Table of contents
In order to perform acoustic analysis on recorded speech data, the audio signal has to be converted into a digital audio, PCM file format, such as WAVE. Analog recordings have to be digitized and digital recordings need to be transferred to a personal computer via a digital audio file transfer interface (S/PDIF, AES/EBU, USB, FireWire, etc). This is an important, yet often underestimated, stage in the process of preparing audio data for analysis. Often, many of us take it for granted that analysis is done on WAVE files and do not give much thought to the audio file format and the digitization process.
A/D conversion fundamentals
Goals of A/D conversion
The main goal of A/D conversion (digitization) is to obtain the best possible digital representation of the original analog waveform. Without going into too much technical detail of the digitization process, one should choose a sample rate that will capture a broad range of frequencies and a bit-depth that will allow a wide dynamic range and a negligible amount of quantization noise.

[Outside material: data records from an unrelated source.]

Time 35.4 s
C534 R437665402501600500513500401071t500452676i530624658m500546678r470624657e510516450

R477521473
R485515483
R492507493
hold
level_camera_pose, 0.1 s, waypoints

These goals can be achieved by means of a premium-quality, stand-alone A/D converter operating at the sample rate of at least 48,000 Hz and a 24-bit resolution. It is absolutely crucial not to use a consumer-grade PCI multimedia sound card, as they are built from inferior-quality electronic components and, more importantly, allow electrostatic noise and distortion to leak into the captured acoustic signal (Figure 1)

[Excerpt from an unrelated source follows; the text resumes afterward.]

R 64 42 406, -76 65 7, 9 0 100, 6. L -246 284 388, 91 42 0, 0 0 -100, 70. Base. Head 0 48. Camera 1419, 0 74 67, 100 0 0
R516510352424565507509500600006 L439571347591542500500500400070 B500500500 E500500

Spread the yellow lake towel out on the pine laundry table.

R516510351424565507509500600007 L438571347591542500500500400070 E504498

Figure 1. Spectrum of typical electrostatic noise generated by computer circuitry.
| |
AES/EBU |
S/PDIF (IEC-958) |
| Cabling |
110 ohm shielded |
TP 75 ohm coaxial or fiber |
| Connector |
3-pin XLR |
RCA (or BNC) |
| Signal level |
3..10V |
0.5..1V |
| Modulation |
biphase-mark-code |
biphase-mark-code |
| Max. Resolution |
24 bits |
24 bits |
Table 1. Audio data transfer standards
Sample rate
It is not obvious that an exact reconstruction of an analog signal should be possible, since a complete continuous signal is converted to a finite set of numerical values. The solution to this problem lies in the sampling theorem. In short, the sampling theorem states that if a band-limited signal is sampled at a sample rate of twice the highest frequency in the signal (the so-called Nyquist frequency), no information is lost and the original signal can be unambiguously reconstructed from the samples. Acoustic signals that humans can hear lie in a limited range of about 20 to 20,000 Hz. Thus, intuitively, in order to exactly reconstruct the original analog signal one should use the sample rate of at least 40,000 Hz. Therefore, if the sample rate of 48,000 Hz is used (e.g., the DAT standard), the resulting digital audio file will correctly represent frequencies in the entire human hearing range.
There has been a debate in the audiophile and archival world whether anything is gained by using sample rates higher than 48,000 Hz, particularly for speech recordings. There seems to be a general consensus that even though humans might not hear frequency components above 20,000 Hz, the original analog signal tends to be represented more accurately and with less quantization noise (digitization artifacts) at the sample rate of 96,000 Hz, which has now become the standard in the professional audio and motion picture industries.
Figure 2 illustrates the way in which digital sampling attempts to reproduce sound. You can imaging any complex sound (e.g., speech) to consist of individual sine waves at various frequencies. The higher the sample rate, the higher the frequencies can be reproduced. The illustration shows a 1,000 Hz sine wave (in gray). The top panel shows the effect of using a sample rate that is too low to faithfully reproduce the sound, while the bottom panel contains a properly sampled sine wave, at a high enough sample rate.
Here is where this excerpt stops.